Hang a dream catcher in your house. The night air brings good and bad dreams. The dream catcher when hung, moves freely in the air and catches dreams as they float by. The good dreams know the way and slip through the center hole and slide gently down the soft feather and the person hardly knows that he or she is dreaming. Bad dreams get tangled in the web and perish with the first light of day.

A feather goes in the center of the dream catcher. It means breath or fresh air. It is essential for life. The feather of the owl is kept for wisdom {for the woman} and a eagle feather is kept for courage{for men}.

Dream catchers originated with the Ojibwe people and later were adopted by other tribes. Some consider a dream catcher a symbol of unity among various Indian nations. I have heard that only ones made by Native Americans fulfill the purpose of catching bad dreams.

Mothers and grandmothers weave magical webs for children using willow hoops and sinew or cordage made from plants. Dream catchers only allow good thoughts to enter one's mind. The dream catcher is hung above the bed. This makes sense. This is where a person sleeps and the good dreams can filter through and keep bad dreams out. They have been hung on top of a baby's cradle as well.

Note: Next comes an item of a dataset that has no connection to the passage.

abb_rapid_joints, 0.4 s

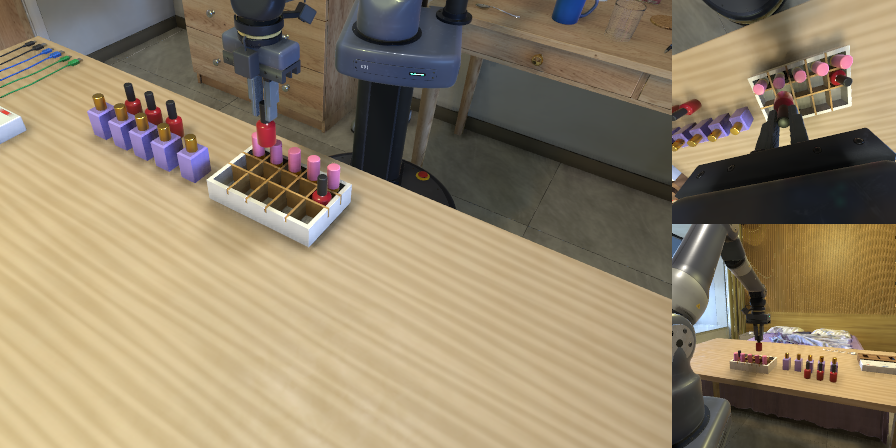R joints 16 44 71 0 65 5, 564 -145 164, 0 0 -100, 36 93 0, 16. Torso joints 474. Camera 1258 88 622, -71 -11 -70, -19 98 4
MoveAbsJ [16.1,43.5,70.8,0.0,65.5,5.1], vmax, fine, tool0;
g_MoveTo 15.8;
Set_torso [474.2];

This is a story or legend of how the dream catcher got started.

Each day, Nokomis, an Indian woman watched a spider spinning away on his web. One day as she was watching, her grandson ran in. He yelled and picked up a shoe and was going to hit the spider with it.

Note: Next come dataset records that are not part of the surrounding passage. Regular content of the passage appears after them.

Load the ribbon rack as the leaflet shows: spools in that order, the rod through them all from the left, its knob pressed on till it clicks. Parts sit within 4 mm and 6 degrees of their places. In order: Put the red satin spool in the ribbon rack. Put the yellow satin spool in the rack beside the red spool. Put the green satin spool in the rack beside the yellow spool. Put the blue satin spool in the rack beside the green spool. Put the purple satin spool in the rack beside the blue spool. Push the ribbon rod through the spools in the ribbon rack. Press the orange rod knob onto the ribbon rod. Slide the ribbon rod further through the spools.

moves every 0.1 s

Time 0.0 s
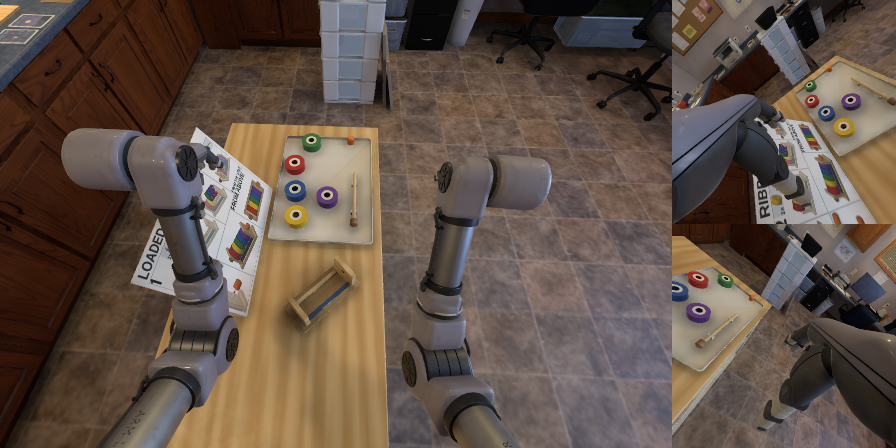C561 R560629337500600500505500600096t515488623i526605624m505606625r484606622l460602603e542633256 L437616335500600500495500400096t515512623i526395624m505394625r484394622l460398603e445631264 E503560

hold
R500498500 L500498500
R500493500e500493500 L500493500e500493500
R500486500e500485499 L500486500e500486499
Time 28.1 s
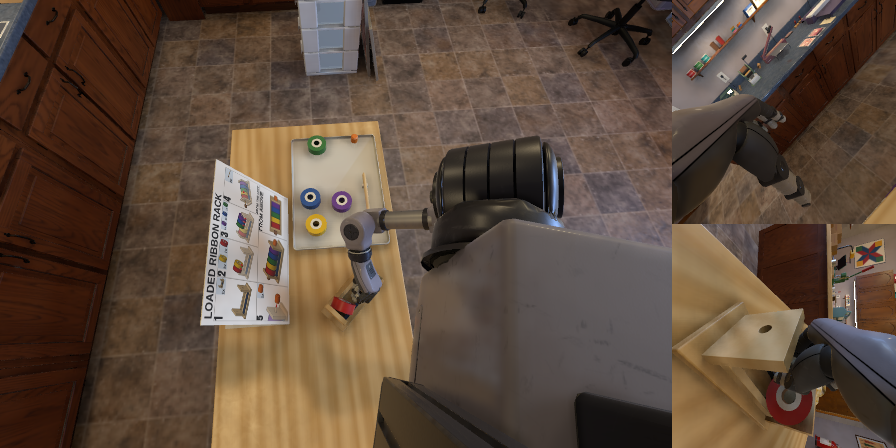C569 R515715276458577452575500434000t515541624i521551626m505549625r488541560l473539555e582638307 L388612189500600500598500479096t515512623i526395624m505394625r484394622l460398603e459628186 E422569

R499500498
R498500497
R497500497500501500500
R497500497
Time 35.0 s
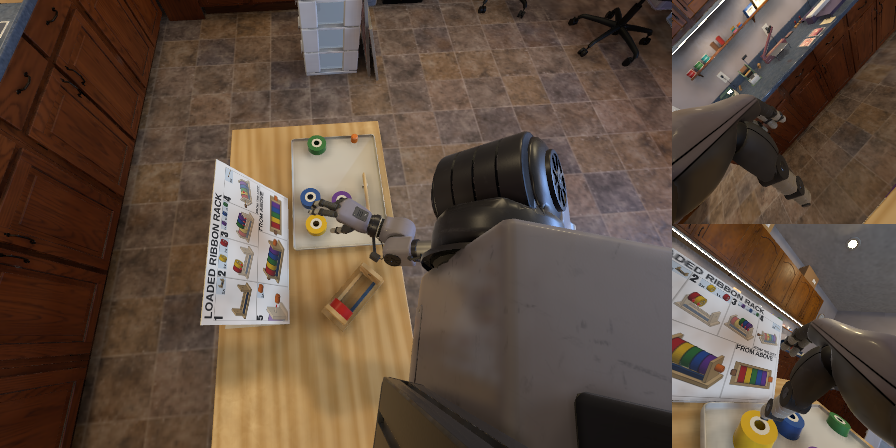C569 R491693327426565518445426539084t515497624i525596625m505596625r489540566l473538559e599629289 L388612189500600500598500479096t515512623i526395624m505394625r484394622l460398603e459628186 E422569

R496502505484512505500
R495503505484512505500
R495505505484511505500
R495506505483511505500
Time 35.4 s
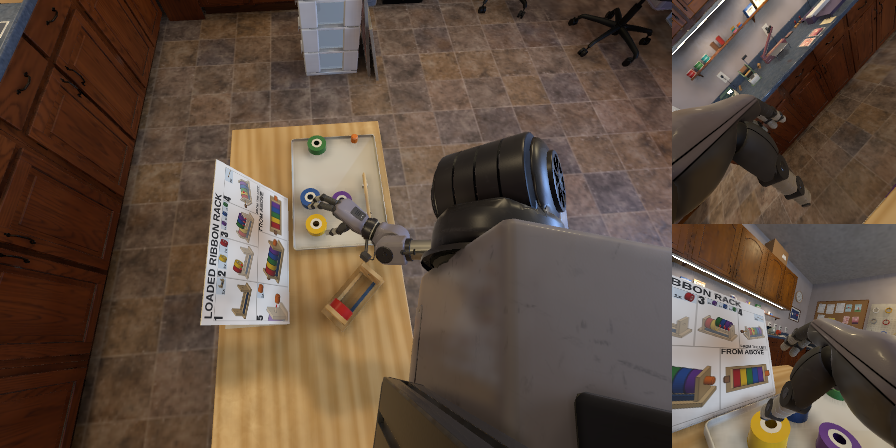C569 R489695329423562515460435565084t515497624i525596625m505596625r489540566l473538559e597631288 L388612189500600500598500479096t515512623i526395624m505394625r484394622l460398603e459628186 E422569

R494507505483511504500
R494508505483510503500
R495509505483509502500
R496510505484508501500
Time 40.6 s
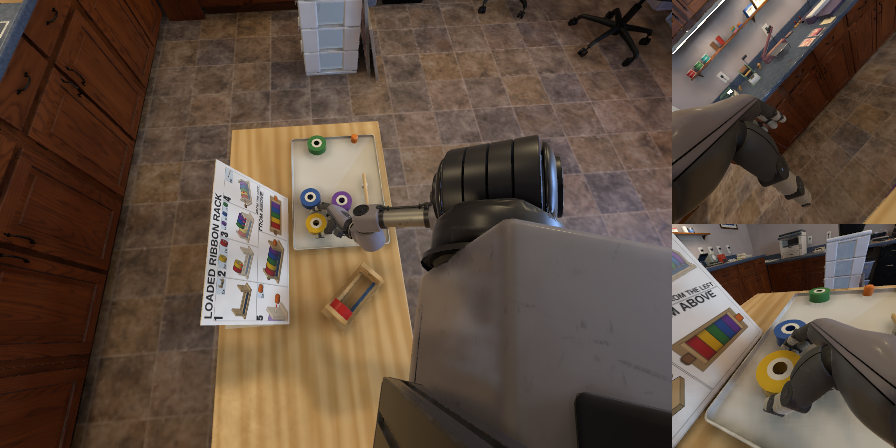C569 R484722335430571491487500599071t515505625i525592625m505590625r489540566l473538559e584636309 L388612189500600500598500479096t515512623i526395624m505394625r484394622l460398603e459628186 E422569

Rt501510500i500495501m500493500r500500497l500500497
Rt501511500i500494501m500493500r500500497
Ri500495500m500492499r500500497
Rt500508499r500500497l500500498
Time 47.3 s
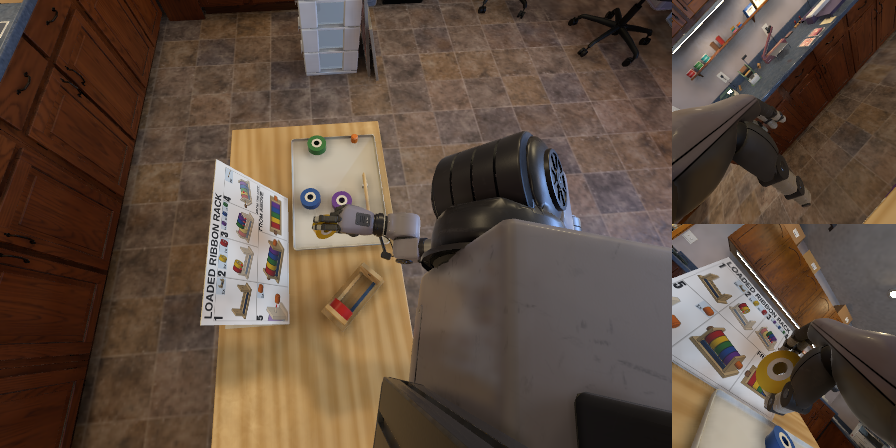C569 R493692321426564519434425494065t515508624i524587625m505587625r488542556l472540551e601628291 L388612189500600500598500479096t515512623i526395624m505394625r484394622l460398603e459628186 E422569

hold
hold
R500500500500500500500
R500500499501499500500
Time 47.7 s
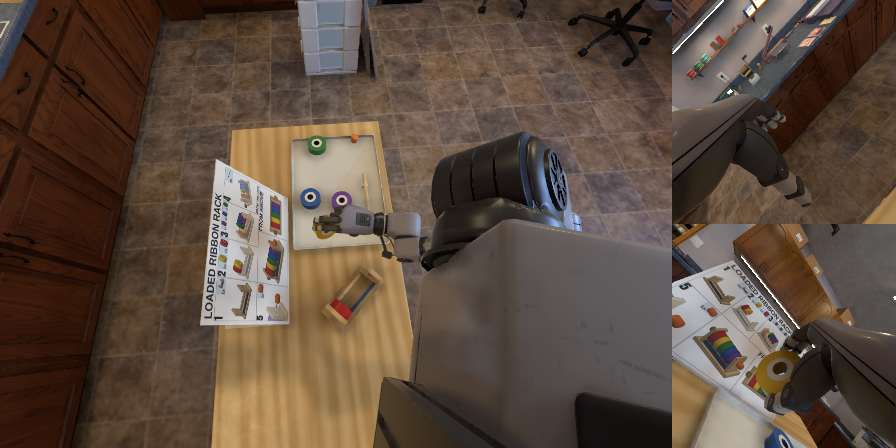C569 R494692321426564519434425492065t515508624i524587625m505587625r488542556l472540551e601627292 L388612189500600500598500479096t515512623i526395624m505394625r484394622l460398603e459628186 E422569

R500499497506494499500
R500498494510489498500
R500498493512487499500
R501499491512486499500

"No-keegwa". The old lady whispered. "Don't hurt him."

"Nokomis, why do you protect the spider" asked the little boy.

The old lady smiled but didn't answer. The little boy left and the spider went to the woman and thanked her for saving his life. He said: "For many days, you have watched me spin and weave my web. You have admired my work. In return for saving my life. I will give you a gift." He smiled and moved away and kept spinning his web. Soon the moon glistened on a magical silvery web moving gently in the window. "See how I spin?" he said. "See and learn for each web will snare bad dreams. Only good dreams will go through the small hole. This is my gift to you. Use it so that only good dreams will be remembered. The bad dreams will become hopelessly entangled in the web."

I don't like spiders but if I see one making a web, I won't harm him. He will be making me a dream catcher. I recently bought a Dream Catchers Coloring Book and I can't wait to color them and be creative. I hope you will buy dream catchers and hang them around your bed. There are some beautiful ones out there. I may learn to make some of my own. They make for nice decorations. Hope you have enjoyed reading this.